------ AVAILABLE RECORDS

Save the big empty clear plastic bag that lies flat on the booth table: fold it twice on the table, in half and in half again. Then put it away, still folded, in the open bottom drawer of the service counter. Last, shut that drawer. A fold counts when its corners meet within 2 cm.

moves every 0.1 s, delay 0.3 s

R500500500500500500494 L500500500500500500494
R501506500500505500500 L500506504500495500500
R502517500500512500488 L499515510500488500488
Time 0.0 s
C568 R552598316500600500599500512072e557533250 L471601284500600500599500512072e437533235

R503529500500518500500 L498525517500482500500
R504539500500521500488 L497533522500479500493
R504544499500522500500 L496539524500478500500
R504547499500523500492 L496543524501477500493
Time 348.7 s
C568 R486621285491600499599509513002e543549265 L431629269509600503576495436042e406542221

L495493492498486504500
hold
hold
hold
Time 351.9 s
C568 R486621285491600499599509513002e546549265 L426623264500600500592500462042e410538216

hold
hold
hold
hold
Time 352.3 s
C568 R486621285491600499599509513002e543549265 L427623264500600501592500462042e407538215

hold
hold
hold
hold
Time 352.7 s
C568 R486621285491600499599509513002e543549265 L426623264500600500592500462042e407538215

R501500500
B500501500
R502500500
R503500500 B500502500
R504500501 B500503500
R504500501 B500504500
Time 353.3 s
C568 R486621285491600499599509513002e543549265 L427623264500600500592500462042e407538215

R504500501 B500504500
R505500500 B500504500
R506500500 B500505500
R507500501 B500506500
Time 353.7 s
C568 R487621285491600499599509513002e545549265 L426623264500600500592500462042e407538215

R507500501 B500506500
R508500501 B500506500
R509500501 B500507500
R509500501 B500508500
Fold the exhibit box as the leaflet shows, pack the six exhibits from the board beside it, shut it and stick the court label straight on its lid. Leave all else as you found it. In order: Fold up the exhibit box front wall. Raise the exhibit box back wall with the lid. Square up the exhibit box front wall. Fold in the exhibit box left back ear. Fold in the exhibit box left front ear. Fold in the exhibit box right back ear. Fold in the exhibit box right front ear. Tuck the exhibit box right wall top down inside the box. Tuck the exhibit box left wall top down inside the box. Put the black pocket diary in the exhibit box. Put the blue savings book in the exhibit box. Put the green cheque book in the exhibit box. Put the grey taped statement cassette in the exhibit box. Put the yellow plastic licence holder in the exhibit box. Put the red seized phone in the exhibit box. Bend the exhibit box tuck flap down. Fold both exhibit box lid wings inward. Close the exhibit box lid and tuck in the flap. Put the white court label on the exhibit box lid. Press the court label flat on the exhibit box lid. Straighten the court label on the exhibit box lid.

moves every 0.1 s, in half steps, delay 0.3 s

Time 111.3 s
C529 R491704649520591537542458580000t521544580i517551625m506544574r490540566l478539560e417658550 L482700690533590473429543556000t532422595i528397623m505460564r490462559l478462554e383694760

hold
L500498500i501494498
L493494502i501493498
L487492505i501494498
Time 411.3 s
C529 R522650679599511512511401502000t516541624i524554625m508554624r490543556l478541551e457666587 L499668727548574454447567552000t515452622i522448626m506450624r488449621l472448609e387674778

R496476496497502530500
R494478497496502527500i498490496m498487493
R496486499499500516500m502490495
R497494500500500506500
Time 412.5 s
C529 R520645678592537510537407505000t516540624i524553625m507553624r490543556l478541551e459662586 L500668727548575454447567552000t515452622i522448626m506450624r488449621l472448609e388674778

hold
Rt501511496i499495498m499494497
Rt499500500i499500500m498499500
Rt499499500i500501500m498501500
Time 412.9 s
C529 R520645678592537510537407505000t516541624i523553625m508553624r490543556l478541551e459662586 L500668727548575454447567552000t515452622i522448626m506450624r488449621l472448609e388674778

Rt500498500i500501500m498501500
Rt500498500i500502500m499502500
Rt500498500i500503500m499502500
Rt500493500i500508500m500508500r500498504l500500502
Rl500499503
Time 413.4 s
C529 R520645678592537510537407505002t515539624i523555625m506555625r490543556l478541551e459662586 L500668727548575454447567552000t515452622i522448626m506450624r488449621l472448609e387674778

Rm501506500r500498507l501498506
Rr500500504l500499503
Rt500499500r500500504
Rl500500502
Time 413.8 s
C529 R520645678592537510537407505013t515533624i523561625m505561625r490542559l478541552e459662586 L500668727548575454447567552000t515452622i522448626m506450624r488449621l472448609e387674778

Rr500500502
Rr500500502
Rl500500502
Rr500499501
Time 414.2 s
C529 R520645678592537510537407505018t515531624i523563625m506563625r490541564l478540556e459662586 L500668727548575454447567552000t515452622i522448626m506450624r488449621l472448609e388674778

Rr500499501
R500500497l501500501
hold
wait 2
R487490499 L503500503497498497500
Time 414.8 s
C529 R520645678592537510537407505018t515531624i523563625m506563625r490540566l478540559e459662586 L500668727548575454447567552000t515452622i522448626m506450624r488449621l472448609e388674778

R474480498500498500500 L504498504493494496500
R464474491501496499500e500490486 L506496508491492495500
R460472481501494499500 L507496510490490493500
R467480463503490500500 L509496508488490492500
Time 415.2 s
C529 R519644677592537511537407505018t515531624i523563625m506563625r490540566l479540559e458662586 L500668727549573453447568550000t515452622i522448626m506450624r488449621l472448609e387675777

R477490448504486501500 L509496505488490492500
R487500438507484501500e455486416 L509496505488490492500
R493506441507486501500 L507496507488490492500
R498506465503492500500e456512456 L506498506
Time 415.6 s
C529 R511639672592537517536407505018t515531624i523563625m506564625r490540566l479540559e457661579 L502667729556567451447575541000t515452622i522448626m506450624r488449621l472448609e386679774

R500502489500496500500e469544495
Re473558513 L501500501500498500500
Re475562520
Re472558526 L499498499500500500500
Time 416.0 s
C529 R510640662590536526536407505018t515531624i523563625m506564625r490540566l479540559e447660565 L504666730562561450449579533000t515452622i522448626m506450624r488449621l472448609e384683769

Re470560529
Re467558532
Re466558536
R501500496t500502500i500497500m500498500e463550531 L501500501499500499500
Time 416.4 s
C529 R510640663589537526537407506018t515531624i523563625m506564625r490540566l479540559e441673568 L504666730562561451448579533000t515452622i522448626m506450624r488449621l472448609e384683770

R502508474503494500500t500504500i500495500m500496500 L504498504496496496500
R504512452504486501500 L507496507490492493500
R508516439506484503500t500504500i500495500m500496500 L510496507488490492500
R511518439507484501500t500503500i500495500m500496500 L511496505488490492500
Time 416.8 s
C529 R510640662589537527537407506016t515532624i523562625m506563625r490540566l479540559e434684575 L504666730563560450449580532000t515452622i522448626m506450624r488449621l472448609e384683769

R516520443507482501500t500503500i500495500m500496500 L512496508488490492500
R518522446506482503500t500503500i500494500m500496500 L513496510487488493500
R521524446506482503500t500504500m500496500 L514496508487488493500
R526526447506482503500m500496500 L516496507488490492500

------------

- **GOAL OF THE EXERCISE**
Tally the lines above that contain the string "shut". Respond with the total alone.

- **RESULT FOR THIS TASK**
2